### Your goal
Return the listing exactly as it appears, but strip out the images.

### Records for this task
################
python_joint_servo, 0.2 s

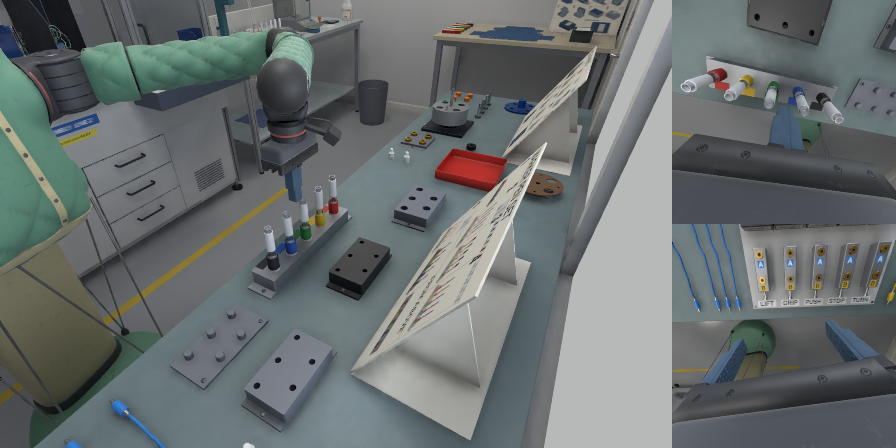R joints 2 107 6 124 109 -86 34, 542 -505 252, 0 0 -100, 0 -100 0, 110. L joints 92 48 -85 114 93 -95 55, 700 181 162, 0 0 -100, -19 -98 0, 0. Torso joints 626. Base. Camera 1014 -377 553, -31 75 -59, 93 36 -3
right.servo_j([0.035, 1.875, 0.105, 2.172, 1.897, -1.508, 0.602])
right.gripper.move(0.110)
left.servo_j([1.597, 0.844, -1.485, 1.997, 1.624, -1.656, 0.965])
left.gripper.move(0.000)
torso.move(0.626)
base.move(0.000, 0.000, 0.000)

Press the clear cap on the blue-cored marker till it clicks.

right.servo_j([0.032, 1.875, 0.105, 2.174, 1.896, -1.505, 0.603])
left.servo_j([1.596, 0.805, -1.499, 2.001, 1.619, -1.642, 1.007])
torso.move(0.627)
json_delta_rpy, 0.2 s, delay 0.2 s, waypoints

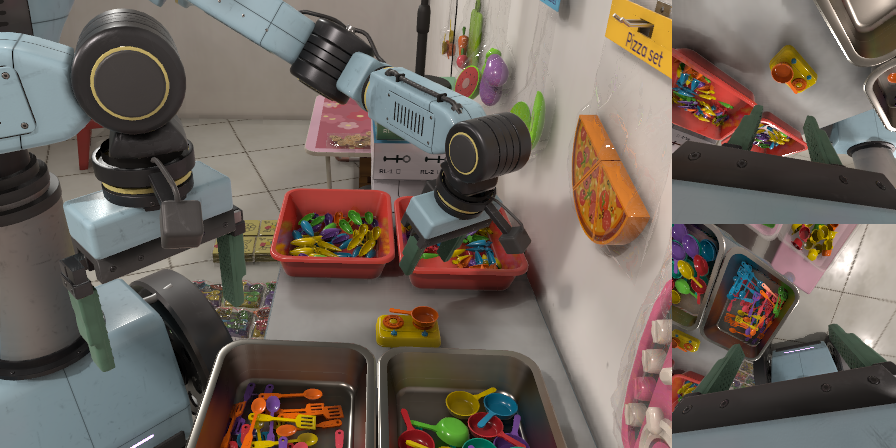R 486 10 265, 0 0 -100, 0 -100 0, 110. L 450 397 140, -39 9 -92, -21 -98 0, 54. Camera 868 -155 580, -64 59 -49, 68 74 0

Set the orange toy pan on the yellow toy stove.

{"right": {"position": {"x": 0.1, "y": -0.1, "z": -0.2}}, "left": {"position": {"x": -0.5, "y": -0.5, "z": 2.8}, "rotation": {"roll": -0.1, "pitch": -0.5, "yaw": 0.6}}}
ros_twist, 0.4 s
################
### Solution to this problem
python_joint_servo, 0.2 s

R joints 2 107 6 124 109 -86 34, 542 -505 252, 0 0 -100, 0 -100 0, 110. L joints 92 48 -85 114 93 -95 55, 700 181 162, 0 0 -100, -19 -98 0, 0. Torso joints 626. Base. Camera 1014 -377 553, -31 75 -59, 93 36 -3
right.servo_j([0.035, 1.875, 0.105, 2.172, 1.897, -1.508, 0.602])
right.gripper.move(0.110)
left.servo_j([1.597, 0.844, -1.485, 1.997, 1.624, -1.656, 0.965])
left.gripper.move(0.000)
torso.move(0.626)
base.move(0.000, 0.000, 0.000)

Press the clear cap on the blue-cored marker till it clicks.

right.servo_j([0.032, 1.875, 0.105, 2.174, 1.896, -1.505, 0.603])
left.servo_j([1.596, 0.805, -1.499, 2.001, 1.619, -1.642, 1.007])
torso.move(0.627)
json_delta_rpy, 0.2 s, delay 0.2 s, waypoints

R 486 10 265, 0 0 -100, 0 -100 0, 110. L 450 397 140, -39 9 -92, -21 -98 0, 54. Camera 868 -155 580, -64 59 -49, 68 74 0

Set the orange toy pan on the yellow toy stove.

{"right": {"position": {"x": 0.1, "y": -0.1, "z": -0.2}}, "left": {"position": {"x": -0.5, "y": -0.5, "z": 2.8}, "rotation": {"roll": -0.1, "pitch": -0.5, "yaw": 0.6}}}
ros_twist, 0.4 s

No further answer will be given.